The state psychiatric hospital where I work has implemented mandatory training of all staff in trauma-informed care and nonviolent communication. A recent email from the staff development department containing the link to this first of several mandatory training sessions said that “culture change was not easy.”
Without going into what exactly has been the culture of our institution, why it needed to be changed, or who was responsible for this decision, this communication simply announced that trauma-informed care principles were now going to form the basis for the operation of our facility. A subsequent email announced the unveiling of the “Empathy Room,” where staff members, many of whom have worked in mental health for decades, could take their “first step toward greater empathy for others” (italics mine) and also “experience symptoms of mental illness all around you.”
The need for “culture change” in institutions such as ours becomes plain to anyone who attends trauma-informed care training. It turns out that all these years, we have wrongly used the medical model as a prism through which to view our patients. Apparently, the medical model focuses on what’s wrong with the patient instead of asking what happened to him. Whereas the medical model looks for symptoms and deficits, the “recovery model” emphasizes strengths. Indeed, so trauma-informed theory teaches us, we ought to recognize symptoms as means of adaptation to stress and to reframe disease in terms of past trauma exposure.
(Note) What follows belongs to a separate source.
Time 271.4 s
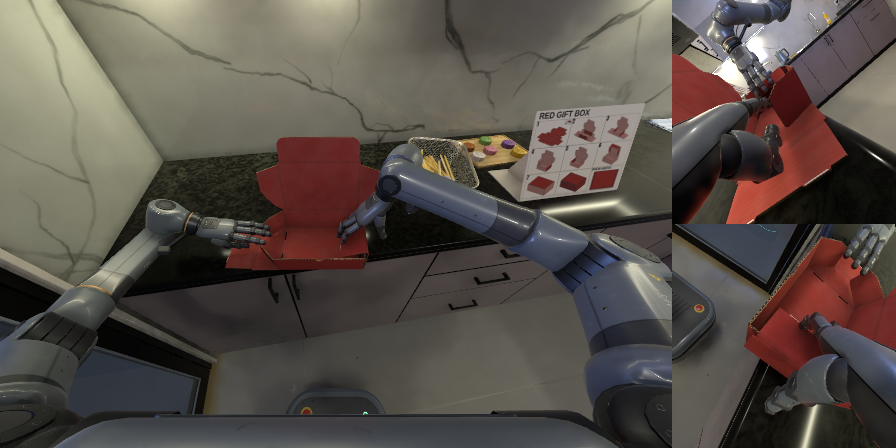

And it is trauma, first and foremost, in all of its possible manifestations, that should form the paradigm through which to see our patients, or, as the training refers to them, “clients and consumers.” Trauma is pervasive, trauma is anything that is experienced by the individual as physical or emotionally harmful, and it might even be “historical,” with effects on several generations. Trauma is so universal that we, all of us, must become co-sufferers, presumably taking turns soothing and “validating” one another.
Traditionally, medical care has been informed, if one wanted to use this term, by the need to relieve the suffering of the patient through the use of medical knowledge and expertise acquired during specialized training. It is the sort of care that the Hippocratic Oath speaks of. Physicians, as practitioners of medicine, therefore operate on the principles of medicine-informed care, or on what is known as the medical model. A culture based on the medical model assumes that there is such a thing as illness in distinction to health, that there is a body of knowledge about the causes and treatments of various illnesses, and that there are people who are specifically trained in diagnosis and treatment of illness. Implicit in the medical model is the idea that there are those in need of medical help (i.e., patients) and those with the expertise to offer it (i.e., physicians).
Trauma-informed care makes rather different assumptions. Apparently, terms such as disease, pathology, doctor, and patient are divisive, hierarchical, and focused on someone’s incapacity. Rather, we have to adopt a new paradigm emphasizing strengths and survival. Even the term “sympathy” is considered an insufficient way of expressing positive regard for the patient. Rather, we should empathize with our patients which, according to the common dictionary definition, means that we ought to identify with them and vicariously experience their feelings. Since empathizing with medical disabilities we might not possess is difficult, it becomes necessary to find a nonclinical cause for empathy that could be shared by as many people as possible. The new, trauma-informed method of health care delivery focuses on the assumption that in one way or another, we all suffer trauma and can therefore empathize with one another’s trauma experience.
Marxist agitators sought to awaken in the proletariat the sense of being oppressed by the bourgeoisie. Trauma-informed care theory apparently seeks to awaken in everyone the sense of having been traumatized. Both ideologies aim at “culture change,” the former by eliminating the privilege of privileged classes, the latter by deconstructing the notions of health, illness, and medical expertise implicit in the medical model. Trauma-informed care is essentially a strategy for changing a treatment philosophy rooted in the medical model to a political philosophy in which patients are seen an oppressed class – victims of but potential victors over trauma. Somehow one senses in trauma-informed care a kind of conspicuous compassion campaign, orchestrated by the few who have been traumatized to convince the many who have not that the problem belongs to all.
Medically speaking, trauma has usually been defined as physical or psychological injury resulting from an outside event or force. An automobile accident may or may not cause trauma to the body, but the collision is not trauma, per se. However, trauma-informed care training teaches that traumatic stress already constitutes an injury, and since the definition of traumatic stress is whatever one may find stressful, we are all potential trauma victims. Because trauma-informed care has no language for dividing pathology from normality and because everyone’s experience and pain are seen as equally “valid,” trauma-informed care actually trivializes severe trauma by placing it on par with experiences that objectively would be classified as merely unpleasant. Considering the statistics typically cited in trauma-informed care training on how widespread and disabling trauma experiences are, it is a wonder that anyone in our traumatic history has ever survived childhood with an intact capacity to function in the world.